In the last installment of this series, we introduced the concept of critical appraisal of the statistical methods used in a paper. The statistical analysis in a study is often the final barrier between the study’s results and application of those results to patient care, so making sure that the findings have been properly evaluated is of obvious importance.
We have previously discussed P values and confidence intervals—two of the most common statistical outcomes upon which clinical decisions are based. In this segment, we will discuss several specific issues that can help a reader decide how much faith to place in a study’s results.
Test Assumptions
Statistical tests generally require that a variety of assumptions be satisfied for the test procedure to be valid. These assumptions vary from test to test, and unfortunately most computer packages do not ask users whether they want to examine these assumptions more closely. This is one of the dangers of “black box” analysis, when researchers with little statistical training run their data through a statistical package without fully understanding how the output is generated.
Many statistical tests are based on the theory of the bell curve, or normal distribution. These tests require a large enough sample size, usually at least 30 subjects per group and sometimes much greater, for this theory to hold. In addition, the data should not be skewed excessively. For example, consider a study comparing two treatments for mild pain for which scores on a continuous 0-10 visual analog scale are expected to be between 0 and 2. Because of the asymmetry of the data, an underlying bell curve isn’t likely to make much sense. Therefore, a two-sample t-test may not be appropriate for this study even with two large samples.

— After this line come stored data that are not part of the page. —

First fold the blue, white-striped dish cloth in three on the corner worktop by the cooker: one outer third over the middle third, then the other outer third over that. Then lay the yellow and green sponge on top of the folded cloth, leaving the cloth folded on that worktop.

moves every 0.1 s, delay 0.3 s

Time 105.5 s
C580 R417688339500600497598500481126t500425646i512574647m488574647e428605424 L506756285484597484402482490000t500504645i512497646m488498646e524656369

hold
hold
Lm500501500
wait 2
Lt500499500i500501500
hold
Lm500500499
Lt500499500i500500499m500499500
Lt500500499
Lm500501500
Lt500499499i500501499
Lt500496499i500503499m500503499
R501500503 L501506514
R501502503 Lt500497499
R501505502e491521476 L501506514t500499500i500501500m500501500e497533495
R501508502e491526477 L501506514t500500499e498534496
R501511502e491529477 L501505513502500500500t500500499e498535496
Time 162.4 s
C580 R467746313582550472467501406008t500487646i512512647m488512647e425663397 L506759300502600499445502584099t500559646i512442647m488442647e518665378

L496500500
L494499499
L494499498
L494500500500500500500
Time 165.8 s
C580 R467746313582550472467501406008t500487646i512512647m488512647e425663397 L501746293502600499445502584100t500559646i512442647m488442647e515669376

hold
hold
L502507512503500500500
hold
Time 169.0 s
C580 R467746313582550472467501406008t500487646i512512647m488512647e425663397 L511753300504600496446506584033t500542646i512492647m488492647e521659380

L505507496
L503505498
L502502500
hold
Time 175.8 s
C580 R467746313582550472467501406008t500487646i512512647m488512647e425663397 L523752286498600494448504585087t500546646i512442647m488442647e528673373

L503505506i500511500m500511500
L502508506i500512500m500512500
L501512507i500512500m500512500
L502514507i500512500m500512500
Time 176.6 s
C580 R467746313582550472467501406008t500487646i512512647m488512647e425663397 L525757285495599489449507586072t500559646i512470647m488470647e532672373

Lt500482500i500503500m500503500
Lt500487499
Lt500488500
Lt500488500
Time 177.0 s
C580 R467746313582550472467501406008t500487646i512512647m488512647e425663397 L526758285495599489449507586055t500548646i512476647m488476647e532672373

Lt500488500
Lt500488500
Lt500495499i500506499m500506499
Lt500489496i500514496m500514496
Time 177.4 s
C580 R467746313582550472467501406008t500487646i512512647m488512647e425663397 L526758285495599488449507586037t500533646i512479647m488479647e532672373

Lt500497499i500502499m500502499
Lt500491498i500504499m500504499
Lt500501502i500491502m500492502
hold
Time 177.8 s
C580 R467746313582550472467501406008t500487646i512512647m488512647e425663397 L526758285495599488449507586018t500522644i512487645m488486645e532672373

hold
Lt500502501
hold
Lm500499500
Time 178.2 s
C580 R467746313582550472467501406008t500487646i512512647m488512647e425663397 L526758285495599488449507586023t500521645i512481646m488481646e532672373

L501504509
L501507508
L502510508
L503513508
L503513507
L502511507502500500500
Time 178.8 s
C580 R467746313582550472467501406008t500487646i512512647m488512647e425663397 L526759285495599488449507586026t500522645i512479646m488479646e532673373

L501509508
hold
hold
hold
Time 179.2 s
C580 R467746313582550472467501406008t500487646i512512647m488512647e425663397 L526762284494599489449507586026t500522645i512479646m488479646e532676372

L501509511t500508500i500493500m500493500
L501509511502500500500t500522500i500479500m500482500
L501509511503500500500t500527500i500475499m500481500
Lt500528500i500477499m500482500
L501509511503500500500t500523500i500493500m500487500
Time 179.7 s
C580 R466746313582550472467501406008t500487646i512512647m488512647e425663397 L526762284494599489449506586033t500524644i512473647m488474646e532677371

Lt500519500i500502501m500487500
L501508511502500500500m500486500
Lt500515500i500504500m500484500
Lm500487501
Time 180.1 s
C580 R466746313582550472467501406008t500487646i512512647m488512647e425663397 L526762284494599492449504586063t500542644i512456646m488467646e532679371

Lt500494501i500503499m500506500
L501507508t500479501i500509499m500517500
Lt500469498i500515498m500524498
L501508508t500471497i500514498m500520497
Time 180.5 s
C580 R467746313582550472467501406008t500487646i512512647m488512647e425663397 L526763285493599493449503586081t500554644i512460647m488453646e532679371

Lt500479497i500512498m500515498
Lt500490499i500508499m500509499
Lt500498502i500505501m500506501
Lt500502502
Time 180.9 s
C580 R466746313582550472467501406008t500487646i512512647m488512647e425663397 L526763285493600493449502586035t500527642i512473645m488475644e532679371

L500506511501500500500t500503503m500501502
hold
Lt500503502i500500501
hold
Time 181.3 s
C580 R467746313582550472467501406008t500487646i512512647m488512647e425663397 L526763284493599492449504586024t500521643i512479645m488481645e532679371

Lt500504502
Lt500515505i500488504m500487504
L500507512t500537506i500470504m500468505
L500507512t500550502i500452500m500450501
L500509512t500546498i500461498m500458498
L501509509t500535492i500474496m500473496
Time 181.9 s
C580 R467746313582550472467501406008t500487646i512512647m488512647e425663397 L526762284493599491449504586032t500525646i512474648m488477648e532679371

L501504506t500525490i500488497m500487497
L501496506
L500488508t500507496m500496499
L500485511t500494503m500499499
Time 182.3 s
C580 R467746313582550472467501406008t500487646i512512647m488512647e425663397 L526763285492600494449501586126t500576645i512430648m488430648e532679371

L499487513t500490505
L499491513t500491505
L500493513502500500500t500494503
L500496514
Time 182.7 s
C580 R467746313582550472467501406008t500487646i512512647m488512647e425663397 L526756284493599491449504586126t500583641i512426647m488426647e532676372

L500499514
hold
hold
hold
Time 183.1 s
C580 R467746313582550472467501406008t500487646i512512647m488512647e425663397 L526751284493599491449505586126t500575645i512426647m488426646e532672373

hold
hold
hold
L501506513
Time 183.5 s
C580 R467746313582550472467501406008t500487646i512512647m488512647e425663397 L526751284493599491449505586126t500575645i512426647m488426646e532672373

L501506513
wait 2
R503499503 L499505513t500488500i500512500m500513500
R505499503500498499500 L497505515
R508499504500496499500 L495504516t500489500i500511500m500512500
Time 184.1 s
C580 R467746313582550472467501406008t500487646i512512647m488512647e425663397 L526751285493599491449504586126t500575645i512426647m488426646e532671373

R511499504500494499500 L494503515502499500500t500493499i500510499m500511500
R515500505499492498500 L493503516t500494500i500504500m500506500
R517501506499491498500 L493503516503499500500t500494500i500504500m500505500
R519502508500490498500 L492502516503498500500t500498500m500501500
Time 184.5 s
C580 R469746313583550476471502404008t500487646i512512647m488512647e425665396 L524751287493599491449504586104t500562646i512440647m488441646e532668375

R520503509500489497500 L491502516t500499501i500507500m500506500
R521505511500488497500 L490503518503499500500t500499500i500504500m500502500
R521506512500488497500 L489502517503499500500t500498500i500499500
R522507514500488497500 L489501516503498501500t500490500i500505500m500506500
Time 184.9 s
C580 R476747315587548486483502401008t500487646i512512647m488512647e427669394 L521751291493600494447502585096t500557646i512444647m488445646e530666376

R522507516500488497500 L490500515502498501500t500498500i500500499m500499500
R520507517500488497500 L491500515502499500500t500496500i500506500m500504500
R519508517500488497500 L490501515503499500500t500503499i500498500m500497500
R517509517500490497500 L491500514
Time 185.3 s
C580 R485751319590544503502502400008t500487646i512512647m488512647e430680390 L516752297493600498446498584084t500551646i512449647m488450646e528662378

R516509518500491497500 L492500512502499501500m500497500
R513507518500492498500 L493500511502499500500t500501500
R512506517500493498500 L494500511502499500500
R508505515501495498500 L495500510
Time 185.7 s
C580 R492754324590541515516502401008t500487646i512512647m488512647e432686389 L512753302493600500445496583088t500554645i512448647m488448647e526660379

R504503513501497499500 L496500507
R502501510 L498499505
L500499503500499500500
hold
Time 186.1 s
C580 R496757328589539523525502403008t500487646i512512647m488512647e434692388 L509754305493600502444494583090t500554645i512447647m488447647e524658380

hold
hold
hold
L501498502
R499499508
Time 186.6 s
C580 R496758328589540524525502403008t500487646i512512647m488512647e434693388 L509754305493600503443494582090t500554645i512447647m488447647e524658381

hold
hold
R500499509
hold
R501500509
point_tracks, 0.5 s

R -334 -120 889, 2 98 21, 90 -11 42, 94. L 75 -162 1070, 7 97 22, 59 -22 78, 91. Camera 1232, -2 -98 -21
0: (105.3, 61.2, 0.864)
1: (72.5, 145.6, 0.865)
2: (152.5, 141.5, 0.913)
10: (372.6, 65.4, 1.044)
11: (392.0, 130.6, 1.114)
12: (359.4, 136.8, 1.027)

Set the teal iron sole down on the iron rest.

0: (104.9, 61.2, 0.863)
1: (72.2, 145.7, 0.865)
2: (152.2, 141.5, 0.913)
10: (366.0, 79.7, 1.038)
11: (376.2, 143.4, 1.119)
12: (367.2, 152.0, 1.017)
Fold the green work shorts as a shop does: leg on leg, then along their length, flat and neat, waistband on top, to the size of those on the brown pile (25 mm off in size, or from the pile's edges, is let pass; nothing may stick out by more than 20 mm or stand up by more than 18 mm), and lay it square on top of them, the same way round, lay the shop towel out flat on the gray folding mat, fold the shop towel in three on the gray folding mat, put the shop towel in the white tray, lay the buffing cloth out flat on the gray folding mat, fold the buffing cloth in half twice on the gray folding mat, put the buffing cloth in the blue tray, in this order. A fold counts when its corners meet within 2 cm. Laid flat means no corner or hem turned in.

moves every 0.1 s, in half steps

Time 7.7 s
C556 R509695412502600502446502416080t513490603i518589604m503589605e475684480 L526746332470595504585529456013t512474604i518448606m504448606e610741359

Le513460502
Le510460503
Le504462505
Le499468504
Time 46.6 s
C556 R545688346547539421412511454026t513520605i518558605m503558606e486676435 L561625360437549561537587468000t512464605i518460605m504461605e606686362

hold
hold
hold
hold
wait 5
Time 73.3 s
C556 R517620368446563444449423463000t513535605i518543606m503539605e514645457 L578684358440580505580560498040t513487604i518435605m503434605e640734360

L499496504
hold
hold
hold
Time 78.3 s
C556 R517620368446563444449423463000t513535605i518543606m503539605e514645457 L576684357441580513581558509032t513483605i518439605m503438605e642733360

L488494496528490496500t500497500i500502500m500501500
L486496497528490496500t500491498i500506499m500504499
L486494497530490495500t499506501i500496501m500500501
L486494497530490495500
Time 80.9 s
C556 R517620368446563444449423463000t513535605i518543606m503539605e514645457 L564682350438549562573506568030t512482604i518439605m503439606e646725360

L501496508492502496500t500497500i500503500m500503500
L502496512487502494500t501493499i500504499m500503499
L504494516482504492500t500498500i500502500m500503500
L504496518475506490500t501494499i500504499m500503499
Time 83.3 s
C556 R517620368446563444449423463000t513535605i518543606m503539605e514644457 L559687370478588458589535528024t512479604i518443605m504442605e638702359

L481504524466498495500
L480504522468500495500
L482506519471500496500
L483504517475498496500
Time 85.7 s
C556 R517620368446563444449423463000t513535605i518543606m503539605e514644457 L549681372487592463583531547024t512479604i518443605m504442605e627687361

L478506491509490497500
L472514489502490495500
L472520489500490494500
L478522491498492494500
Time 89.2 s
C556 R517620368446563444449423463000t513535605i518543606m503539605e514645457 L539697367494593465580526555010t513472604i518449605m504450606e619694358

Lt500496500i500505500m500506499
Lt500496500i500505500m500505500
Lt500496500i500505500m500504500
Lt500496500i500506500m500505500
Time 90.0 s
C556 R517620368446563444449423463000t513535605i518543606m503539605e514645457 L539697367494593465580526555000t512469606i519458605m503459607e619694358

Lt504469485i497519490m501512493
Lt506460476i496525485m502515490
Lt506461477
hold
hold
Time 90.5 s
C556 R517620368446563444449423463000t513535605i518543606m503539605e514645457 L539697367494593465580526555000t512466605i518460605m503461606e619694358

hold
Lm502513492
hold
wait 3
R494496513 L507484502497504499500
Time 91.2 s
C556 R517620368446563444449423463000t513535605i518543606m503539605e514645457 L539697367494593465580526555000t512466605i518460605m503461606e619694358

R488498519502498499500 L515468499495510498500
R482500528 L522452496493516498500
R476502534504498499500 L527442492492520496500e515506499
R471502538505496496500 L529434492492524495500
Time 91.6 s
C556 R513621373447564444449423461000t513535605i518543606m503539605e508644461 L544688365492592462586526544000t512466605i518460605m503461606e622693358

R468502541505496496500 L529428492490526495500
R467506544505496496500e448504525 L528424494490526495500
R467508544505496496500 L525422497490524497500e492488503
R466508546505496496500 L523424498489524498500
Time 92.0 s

Another commonly violated assumption is that the two groups being compared may need to be independent. The simplest case occurs when the same subjects are measured before and after a procedure. A two-sample statistical test is not appropriate here because the two groups are actually the same, and therefore clearly not independent. In this case, a paired analysis is required. The issue of independence becomes more complicated when we consider tests of multiple variables that may be related to one another, or studies of effects over time. In these instances, additional expertise in selecting the correct analysis approach is usually needed.
The best way to ensure that these assumptions and the many others required for valid statistical testing are met is to plan your analyses with the help of a trained statistician. If this is not an option, it is incumbent upon the researcher to learn about these assumptions and evaluate their study to make sure the appropriate methods are applied.
Negative Study Results
A more straightforward issue concerns interpretation of negative study results. Most clinicians are familiar with statistical power: A small study may yield a negative finding because this is the correct result or because there is not enough power to discern a difference between the groups being tested. Often, the width of the confidence interval provides insight into this problem. If the confidence interval includes a difference that would be clinically meaningful, a negative study should be viewed skeptically. In such cases, a larger study or a meta-analysis may be needed to better address the question. If, on the other hand, the confidence interval suggests that no clinically relevant result is likely, the negative study finding becomes more compelling.